Call <-> Response by Tanaka Hiroya and Cuhara Macoto (who are working under the collaborative title, tEnt) simulates a natural environment for birds in an effort to derive and explore how they communicate. Attempting to communicate beyond human language, the software was designed to record, generate and layer simulated bird calls. Here, the coconut shell is fitted with a small speaker which emits varying bird calls via a continuous algorithm-based signal.
One of the most interactive works displayed was Bio Photon: Allelopathy by Ando Takahiro. As plants germinate and grow, photons are emitted from their leaves. They are invisible to our eyes but in his work Ando work visualizes the amount of photons via the discreet sensors which results in a hyper-sporadic display of flickering lights across the dome at light speed, if you will. Ando has intentionally set up two electric-current-generating for us, which upon touching, allow us to feel the currents that we couldn’t otherwise visualize.

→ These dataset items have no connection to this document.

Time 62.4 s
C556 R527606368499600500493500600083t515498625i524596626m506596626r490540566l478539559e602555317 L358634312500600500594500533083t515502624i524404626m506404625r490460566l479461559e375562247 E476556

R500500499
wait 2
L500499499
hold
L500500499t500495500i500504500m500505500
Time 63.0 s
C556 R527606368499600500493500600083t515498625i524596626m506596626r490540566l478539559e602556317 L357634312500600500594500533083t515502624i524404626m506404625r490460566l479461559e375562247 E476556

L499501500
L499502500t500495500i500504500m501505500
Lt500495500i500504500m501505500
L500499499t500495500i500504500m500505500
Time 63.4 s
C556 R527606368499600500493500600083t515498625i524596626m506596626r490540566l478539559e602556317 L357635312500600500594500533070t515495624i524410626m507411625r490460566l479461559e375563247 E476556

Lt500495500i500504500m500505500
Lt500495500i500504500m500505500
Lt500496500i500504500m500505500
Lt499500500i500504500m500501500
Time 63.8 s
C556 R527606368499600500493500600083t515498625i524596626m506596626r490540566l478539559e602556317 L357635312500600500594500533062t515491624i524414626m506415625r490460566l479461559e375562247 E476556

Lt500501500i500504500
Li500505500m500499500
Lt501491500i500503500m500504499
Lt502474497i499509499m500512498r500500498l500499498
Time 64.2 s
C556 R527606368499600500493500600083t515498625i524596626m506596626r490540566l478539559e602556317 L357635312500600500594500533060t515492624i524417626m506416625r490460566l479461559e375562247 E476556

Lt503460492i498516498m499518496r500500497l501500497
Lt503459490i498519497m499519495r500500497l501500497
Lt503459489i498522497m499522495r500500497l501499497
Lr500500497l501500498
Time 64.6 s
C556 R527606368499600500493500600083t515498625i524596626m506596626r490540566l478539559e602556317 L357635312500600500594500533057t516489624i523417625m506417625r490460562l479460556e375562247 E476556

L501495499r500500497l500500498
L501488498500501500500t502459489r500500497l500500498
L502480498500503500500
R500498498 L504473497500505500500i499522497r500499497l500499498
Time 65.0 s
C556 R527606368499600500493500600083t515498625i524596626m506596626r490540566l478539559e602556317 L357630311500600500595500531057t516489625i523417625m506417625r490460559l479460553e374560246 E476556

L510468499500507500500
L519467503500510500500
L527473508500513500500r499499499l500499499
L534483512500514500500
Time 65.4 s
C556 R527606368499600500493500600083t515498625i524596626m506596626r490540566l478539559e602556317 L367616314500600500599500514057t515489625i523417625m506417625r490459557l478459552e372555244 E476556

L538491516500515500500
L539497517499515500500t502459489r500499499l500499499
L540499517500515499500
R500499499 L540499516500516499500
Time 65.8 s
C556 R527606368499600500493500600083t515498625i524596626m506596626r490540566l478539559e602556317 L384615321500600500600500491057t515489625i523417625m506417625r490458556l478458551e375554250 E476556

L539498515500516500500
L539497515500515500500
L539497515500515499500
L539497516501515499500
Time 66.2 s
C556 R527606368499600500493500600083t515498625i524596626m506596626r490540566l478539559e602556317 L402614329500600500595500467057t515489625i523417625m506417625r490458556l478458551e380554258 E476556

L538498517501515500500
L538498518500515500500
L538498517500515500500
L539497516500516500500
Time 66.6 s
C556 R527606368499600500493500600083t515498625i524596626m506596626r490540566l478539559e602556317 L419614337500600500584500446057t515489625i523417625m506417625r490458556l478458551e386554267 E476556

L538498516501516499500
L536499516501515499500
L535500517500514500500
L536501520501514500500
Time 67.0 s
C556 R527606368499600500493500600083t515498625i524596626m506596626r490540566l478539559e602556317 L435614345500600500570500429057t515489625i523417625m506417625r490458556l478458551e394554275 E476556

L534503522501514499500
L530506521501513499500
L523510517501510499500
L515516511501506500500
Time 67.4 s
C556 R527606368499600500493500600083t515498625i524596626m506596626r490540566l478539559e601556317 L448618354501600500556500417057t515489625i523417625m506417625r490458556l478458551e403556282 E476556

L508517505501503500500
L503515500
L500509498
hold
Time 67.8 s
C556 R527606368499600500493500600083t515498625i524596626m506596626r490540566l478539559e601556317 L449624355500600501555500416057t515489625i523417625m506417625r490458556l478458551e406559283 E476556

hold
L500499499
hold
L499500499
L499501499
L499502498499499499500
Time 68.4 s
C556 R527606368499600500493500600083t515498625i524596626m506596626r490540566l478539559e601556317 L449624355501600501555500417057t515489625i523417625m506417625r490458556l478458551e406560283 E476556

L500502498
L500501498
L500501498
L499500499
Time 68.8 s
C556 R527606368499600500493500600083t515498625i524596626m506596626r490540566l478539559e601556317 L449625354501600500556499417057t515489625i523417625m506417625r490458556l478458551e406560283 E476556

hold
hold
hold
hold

Dogane Yuji, a botanist who has focused his research on orchids, collaborated with composer Fujieda Mamoru for Paphio in My Life, where the inaudible sounds of plants are picked up by connected wires then converted to manifest a plant’s ‘voice.’ As plants respond to environmental stress, simulated by varying vibrations induced by the artists’ algorithmic program, the plant’s ‘voices’ vary accordingly. By broadcasting such a dialog, Dogane hopes to bring us closer to plants through this glimpse into their life.
In Orchisoid 03, Dogane Yuji worked with renowned digital media artist Fujihata Masaki (some of his previous works include Unreflective Mirror and Beyond Pages) to better understand adaptation and homeostasis in plants. For this project, several orchids were again wired and set to experience a variety of vibrations from the shifting table they rest upon. The artists concluded that the physiology of the plants changed the same way as human brain wave patterns change in response to stress. And because the orchid’s wave-activity fluctuates in real time, rather quickly, Dogane recognized it as a sign of high-level information processing.
Also on display were Christa Sommerer and Laurent Mignonneau's installation Interactive Plant Growing from 1992. Touch the plants and watch the screen fill up with a digital cascade of the plant’s leaves; still a great example of physical action into digital realization.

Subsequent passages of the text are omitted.